Sociotechnical Safety Evaluation of Generative AI Systems
Weidinger, Laura, Rauh, Maribeth, Marchal, Nahema, Manzini, Arianna, Hendricks, Lisa Anne, Mateos-Garcia, Juan, Bergman, Stevie, Kay, Jackie, Griffin, Conor, Bariach, Ben, Gabriel, Iason, Rieser, Verena, Isaac, William
Generative AI systems produce a range of risks. To ensure the safety of generative AI systems, these risks must be evaluated. In this paper, we make two main contributions toward establishing such evaluations. First, we propose a three-layered framework that takes a structured, sociotechnical approach to evaluating these risks. This framework encompasses capability evaluations, which are the main current approach to safety evaluation. It then reaches further by building on system safety principles, particularly the insight that context determines whether a given capability may cause harm. To account for relevant context, our framework adds human interaction and systemic impacts as additional layers of evaluation.
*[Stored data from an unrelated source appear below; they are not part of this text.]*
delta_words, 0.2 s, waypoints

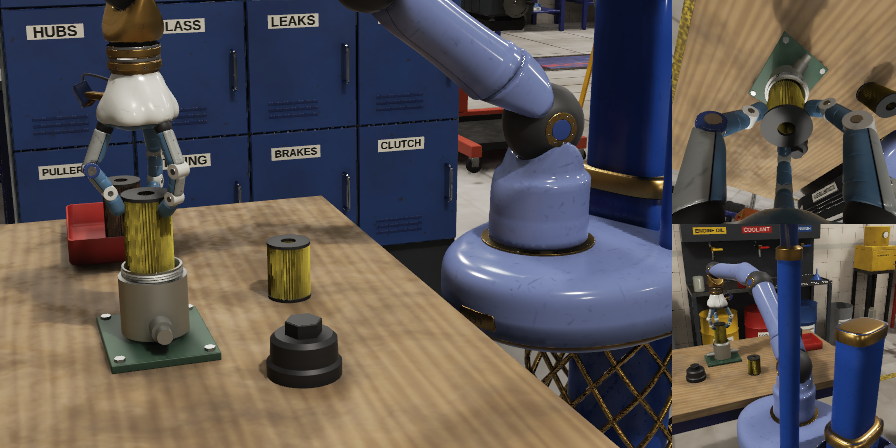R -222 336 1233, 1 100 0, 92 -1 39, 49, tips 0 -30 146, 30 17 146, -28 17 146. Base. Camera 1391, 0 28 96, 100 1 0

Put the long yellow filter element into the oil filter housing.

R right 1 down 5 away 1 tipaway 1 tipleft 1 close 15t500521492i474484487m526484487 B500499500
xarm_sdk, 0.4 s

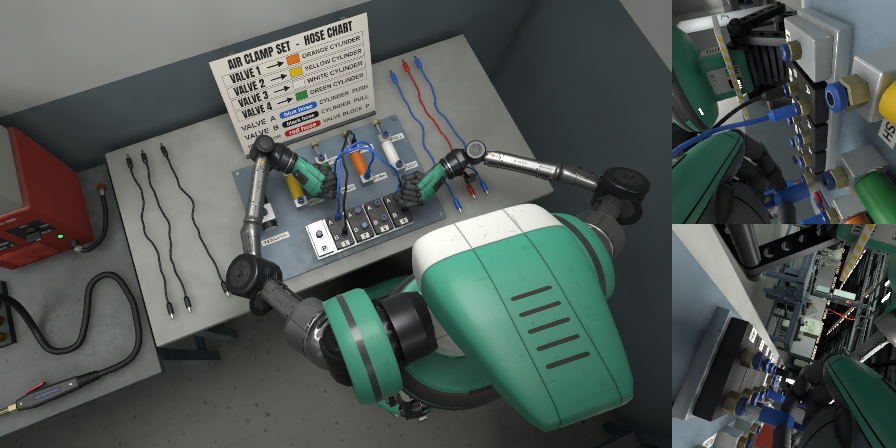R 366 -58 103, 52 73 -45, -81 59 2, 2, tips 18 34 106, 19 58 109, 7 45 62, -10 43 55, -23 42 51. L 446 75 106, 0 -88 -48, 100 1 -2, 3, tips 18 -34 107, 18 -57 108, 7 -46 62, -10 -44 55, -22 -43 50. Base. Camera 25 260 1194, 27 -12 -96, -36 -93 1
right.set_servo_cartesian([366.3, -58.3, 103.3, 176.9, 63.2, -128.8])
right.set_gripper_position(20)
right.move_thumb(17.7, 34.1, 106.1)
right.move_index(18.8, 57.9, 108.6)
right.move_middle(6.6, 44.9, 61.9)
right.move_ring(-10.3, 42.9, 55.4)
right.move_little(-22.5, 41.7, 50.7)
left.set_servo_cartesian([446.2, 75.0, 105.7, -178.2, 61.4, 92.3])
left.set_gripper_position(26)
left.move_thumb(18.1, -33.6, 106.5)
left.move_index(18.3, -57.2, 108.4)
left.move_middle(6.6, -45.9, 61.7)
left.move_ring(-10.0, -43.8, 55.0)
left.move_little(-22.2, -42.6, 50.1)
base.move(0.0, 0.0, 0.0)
Second, we survey the current state of safety evaluation of generative AI systems and create a repository of existing evaluations. Three salient evaluation gaps emerge from this analysis. We propose ways forward to closing these gaps, outlining practical steps as well as roles and responsibilities for different actors. Sociotechnical safety evaluation is a tractable approach to the robust and comprehensive safety evaluation of generative AI systems.